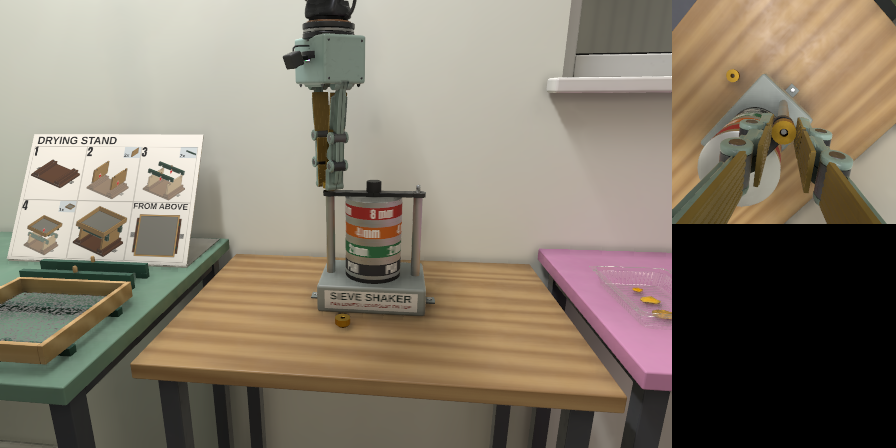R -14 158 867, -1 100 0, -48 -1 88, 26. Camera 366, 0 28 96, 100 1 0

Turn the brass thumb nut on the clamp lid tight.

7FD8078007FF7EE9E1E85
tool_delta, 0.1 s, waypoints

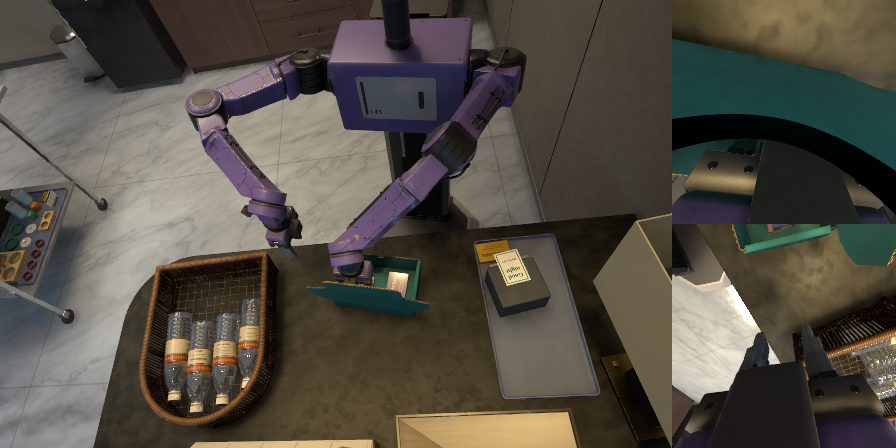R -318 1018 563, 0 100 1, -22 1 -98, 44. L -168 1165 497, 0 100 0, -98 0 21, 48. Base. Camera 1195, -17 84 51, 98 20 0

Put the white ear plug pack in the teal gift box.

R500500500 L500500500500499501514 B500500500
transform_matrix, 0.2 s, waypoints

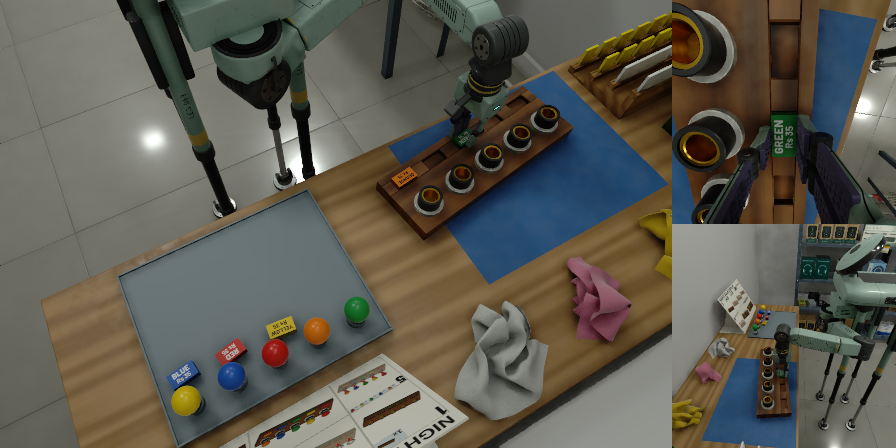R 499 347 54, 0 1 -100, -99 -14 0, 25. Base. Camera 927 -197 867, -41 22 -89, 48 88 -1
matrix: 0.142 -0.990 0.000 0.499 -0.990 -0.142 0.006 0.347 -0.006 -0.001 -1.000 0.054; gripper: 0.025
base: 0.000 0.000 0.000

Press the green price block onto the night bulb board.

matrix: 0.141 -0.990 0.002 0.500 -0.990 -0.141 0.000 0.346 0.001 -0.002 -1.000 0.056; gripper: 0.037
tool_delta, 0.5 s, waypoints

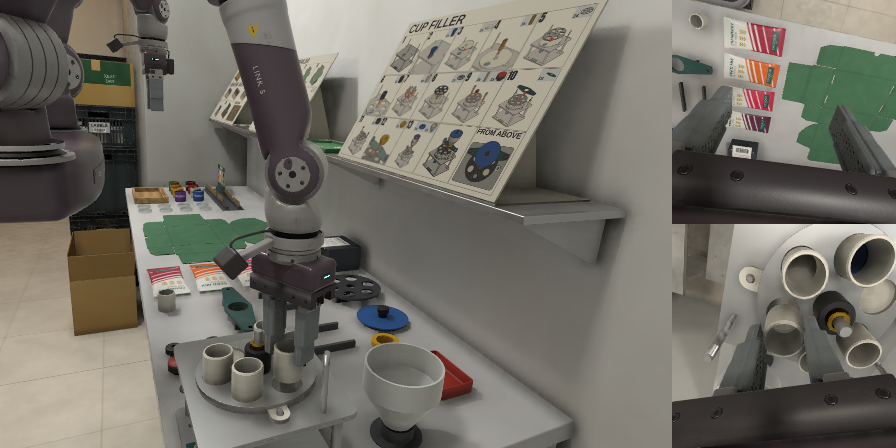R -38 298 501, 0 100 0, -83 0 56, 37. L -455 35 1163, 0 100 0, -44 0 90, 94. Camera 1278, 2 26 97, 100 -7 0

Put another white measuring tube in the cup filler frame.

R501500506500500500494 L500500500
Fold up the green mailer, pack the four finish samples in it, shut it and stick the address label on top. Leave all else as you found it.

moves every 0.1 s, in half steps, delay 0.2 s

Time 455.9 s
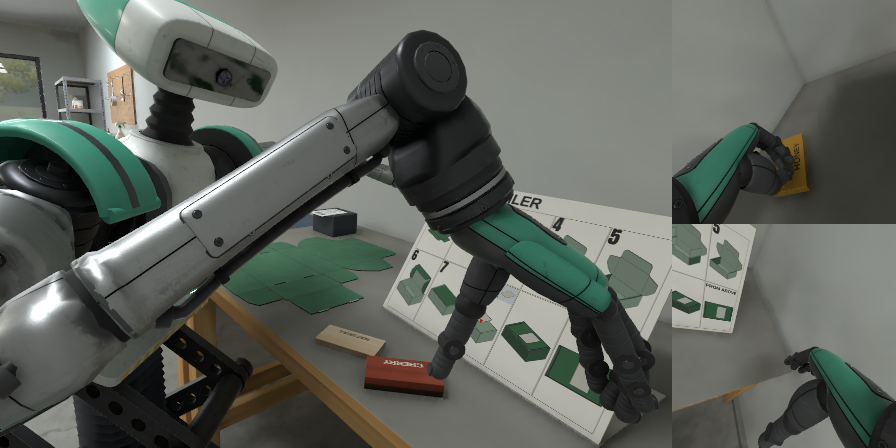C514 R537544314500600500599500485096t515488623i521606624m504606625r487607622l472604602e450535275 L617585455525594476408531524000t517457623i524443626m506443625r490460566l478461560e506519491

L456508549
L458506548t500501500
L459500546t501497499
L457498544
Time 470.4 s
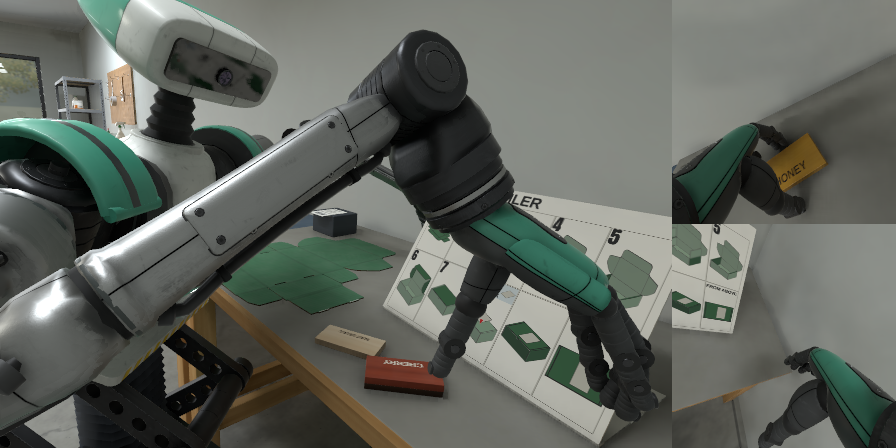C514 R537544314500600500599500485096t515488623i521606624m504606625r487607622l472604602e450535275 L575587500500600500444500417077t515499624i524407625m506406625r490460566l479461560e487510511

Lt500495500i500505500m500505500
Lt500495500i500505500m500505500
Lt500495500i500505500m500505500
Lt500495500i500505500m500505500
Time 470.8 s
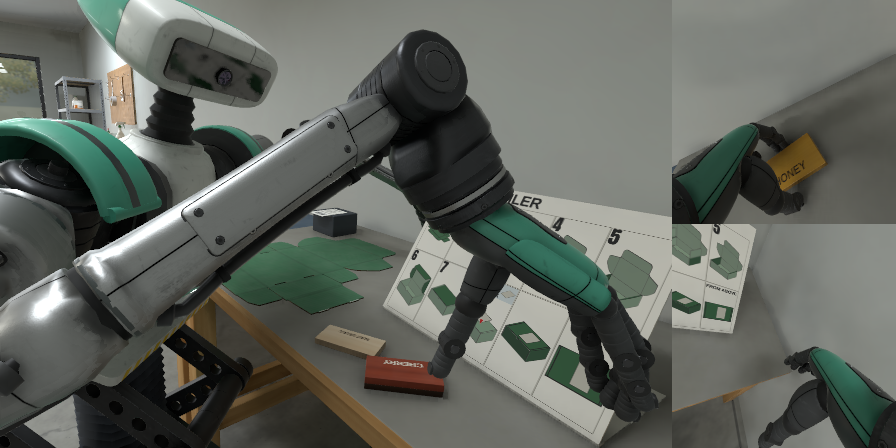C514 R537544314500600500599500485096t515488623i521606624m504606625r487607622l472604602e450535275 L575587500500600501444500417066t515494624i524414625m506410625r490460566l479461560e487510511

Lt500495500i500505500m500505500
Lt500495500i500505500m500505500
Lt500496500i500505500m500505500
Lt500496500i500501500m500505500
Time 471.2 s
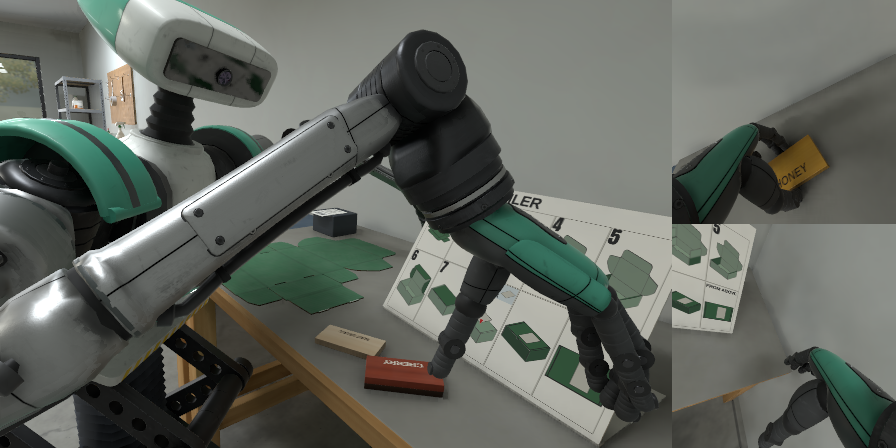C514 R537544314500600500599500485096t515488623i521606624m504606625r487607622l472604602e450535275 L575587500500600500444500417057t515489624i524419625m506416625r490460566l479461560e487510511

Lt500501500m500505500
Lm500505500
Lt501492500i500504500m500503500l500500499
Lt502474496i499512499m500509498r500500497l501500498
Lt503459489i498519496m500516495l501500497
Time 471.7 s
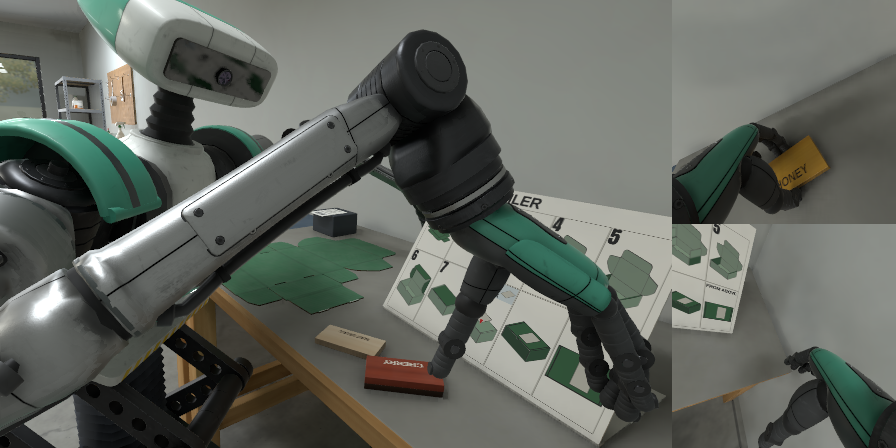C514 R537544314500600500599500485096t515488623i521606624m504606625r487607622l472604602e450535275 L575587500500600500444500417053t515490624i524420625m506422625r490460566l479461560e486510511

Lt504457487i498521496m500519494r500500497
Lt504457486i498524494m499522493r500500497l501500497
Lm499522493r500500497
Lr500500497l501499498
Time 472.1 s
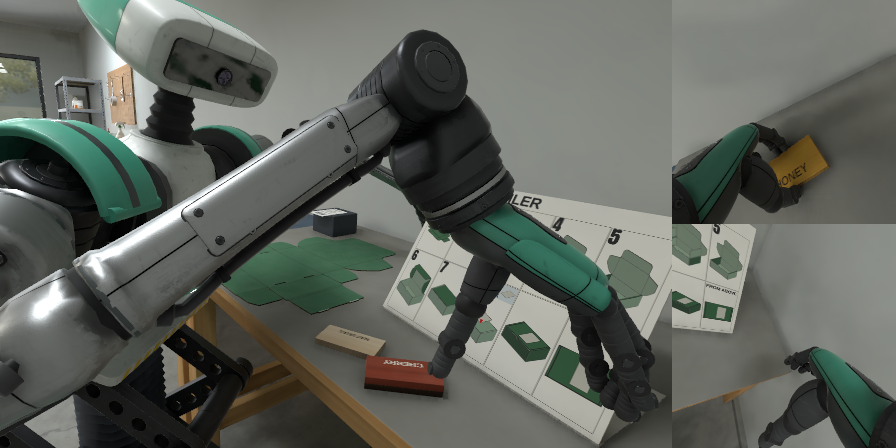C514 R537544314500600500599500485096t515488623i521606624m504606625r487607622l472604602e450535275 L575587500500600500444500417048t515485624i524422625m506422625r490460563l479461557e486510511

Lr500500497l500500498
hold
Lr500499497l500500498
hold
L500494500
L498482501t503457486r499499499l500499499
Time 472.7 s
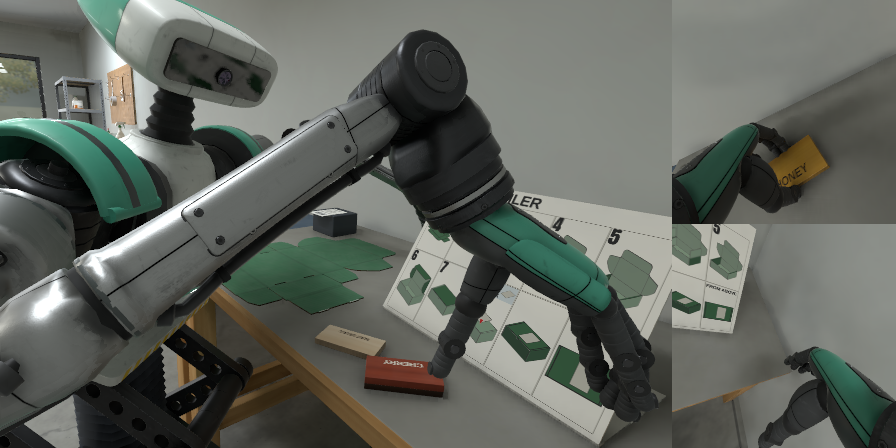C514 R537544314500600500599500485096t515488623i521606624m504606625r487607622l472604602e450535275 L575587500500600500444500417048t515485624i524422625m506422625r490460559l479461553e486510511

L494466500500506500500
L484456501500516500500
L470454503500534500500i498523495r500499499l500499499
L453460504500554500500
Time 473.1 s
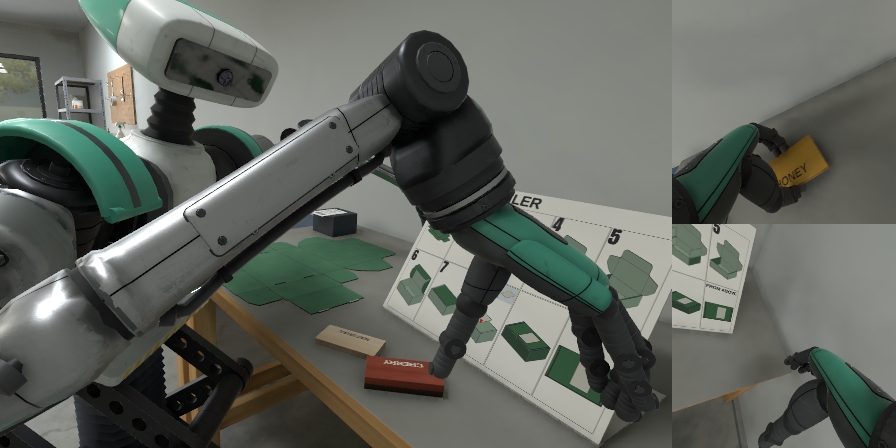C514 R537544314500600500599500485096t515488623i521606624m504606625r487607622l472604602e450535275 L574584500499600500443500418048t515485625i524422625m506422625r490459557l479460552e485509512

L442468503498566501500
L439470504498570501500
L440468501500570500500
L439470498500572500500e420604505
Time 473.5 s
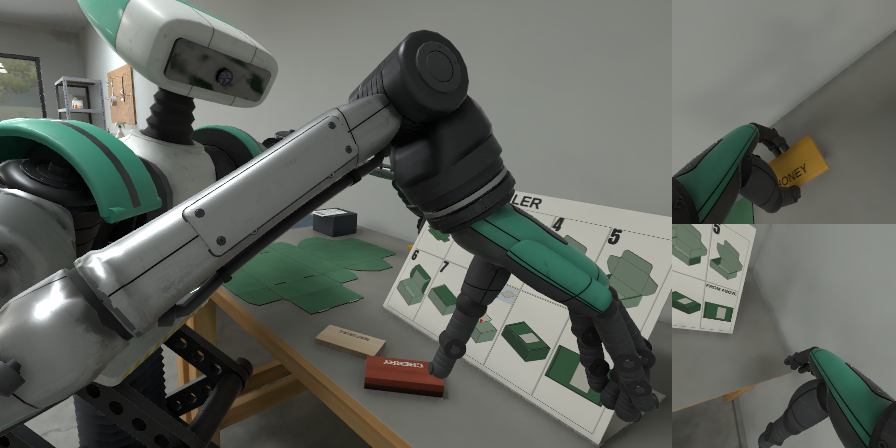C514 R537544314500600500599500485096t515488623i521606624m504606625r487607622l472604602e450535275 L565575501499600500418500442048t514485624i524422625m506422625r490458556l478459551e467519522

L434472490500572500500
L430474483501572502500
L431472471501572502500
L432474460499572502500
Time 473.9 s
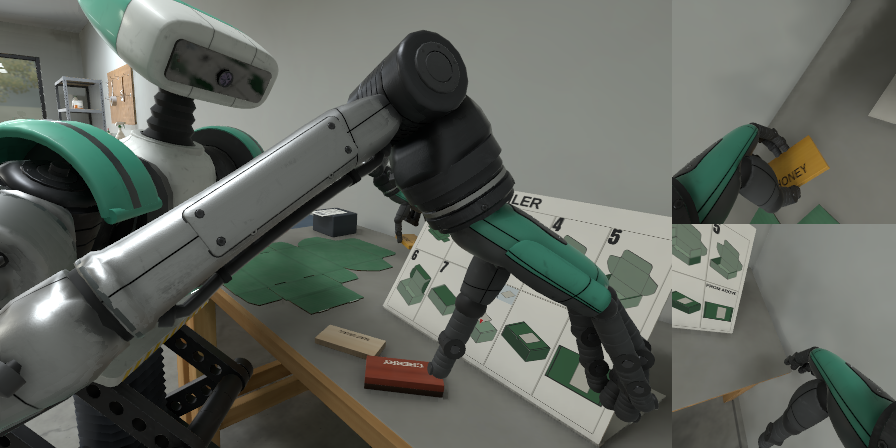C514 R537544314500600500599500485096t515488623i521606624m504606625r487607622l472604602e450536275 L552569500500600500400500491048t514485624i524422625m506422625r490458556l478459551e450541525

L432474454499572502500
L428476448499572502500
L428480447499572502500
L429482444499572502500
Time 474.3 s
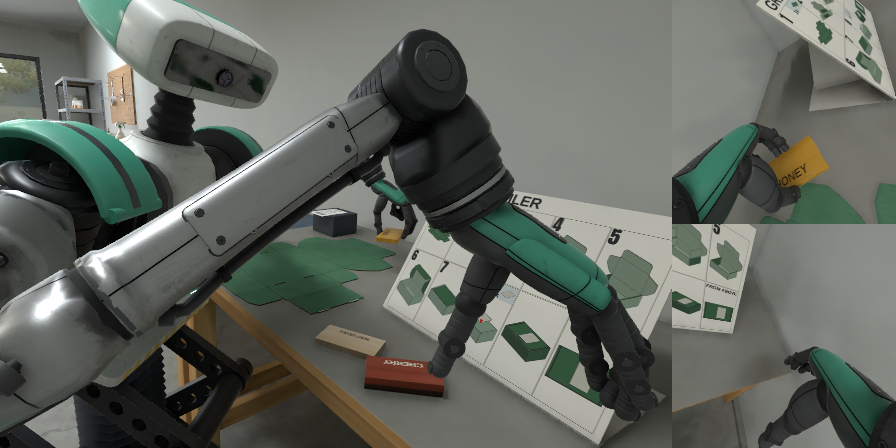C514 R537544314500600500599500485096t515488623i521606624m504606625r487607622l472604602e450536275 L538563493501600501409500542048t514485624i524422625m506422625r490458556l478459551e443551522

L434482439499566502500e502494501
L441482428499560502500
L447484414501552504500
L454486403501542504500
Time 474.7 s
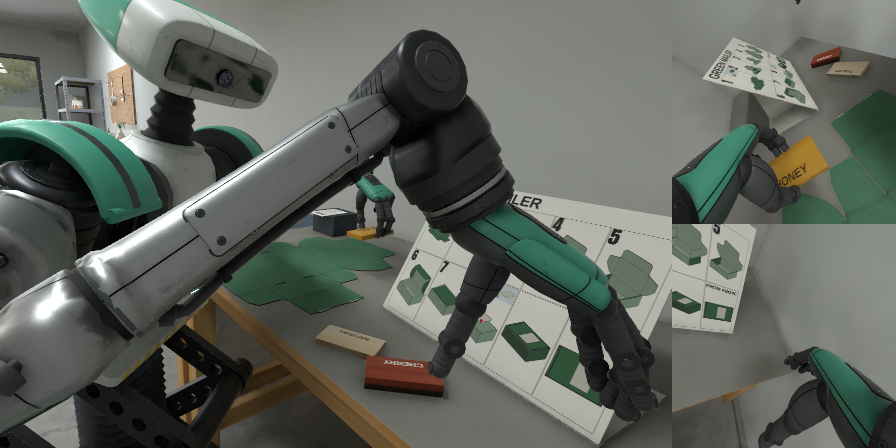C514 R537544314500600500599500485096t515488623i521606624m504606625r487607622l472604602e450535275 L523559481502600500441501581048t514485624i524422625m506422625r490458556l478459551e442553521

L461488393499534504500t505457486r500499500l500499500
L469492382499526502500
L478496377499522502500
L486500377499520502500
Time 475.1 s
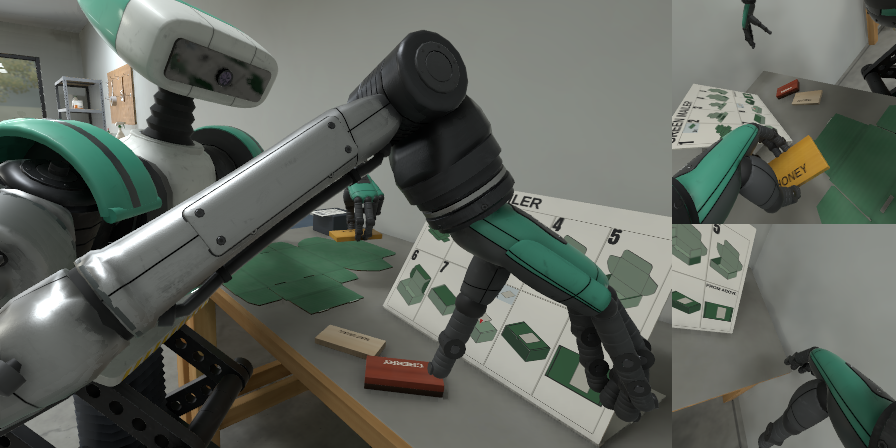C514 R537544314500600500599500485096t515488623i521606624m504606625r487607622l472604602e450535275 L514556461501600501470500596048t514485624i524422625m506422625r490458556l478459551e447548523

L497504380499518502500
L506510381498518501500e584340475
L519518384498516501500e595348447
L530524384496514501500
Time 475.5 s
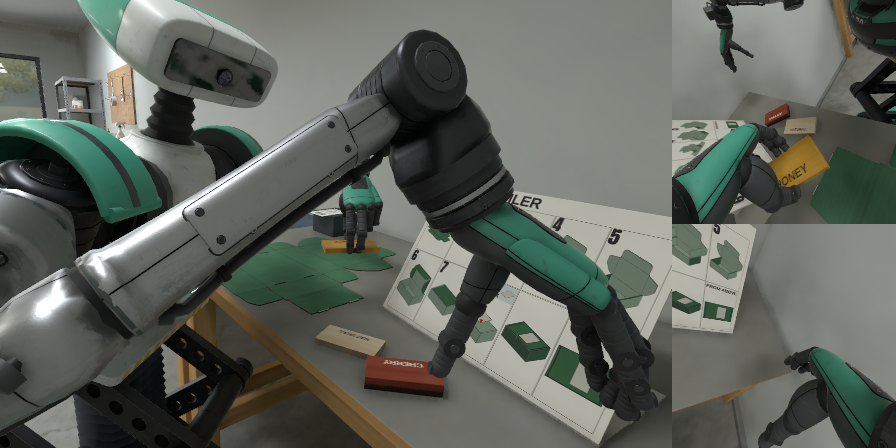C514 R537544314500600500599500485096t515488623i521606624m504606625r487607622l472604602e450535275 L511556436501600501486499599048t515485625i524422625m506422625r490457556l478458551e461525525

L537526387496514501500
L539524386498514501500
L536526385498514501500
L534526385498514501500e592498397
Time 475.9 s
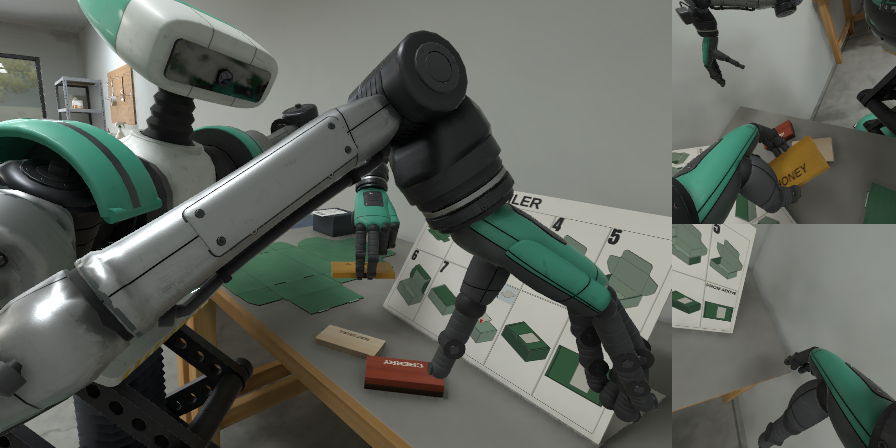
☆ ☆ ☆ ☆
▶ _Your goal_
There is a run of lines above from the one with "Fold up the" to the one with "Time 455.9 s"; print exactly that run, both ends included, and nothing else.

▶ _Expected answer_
Fold up the green mailer, pack the four finish samples in it, shut it and stick the address label on top. Leave all else as you found it.

moves every 0.1 s, in half steps, delay 0.2 s

Time 455.9 s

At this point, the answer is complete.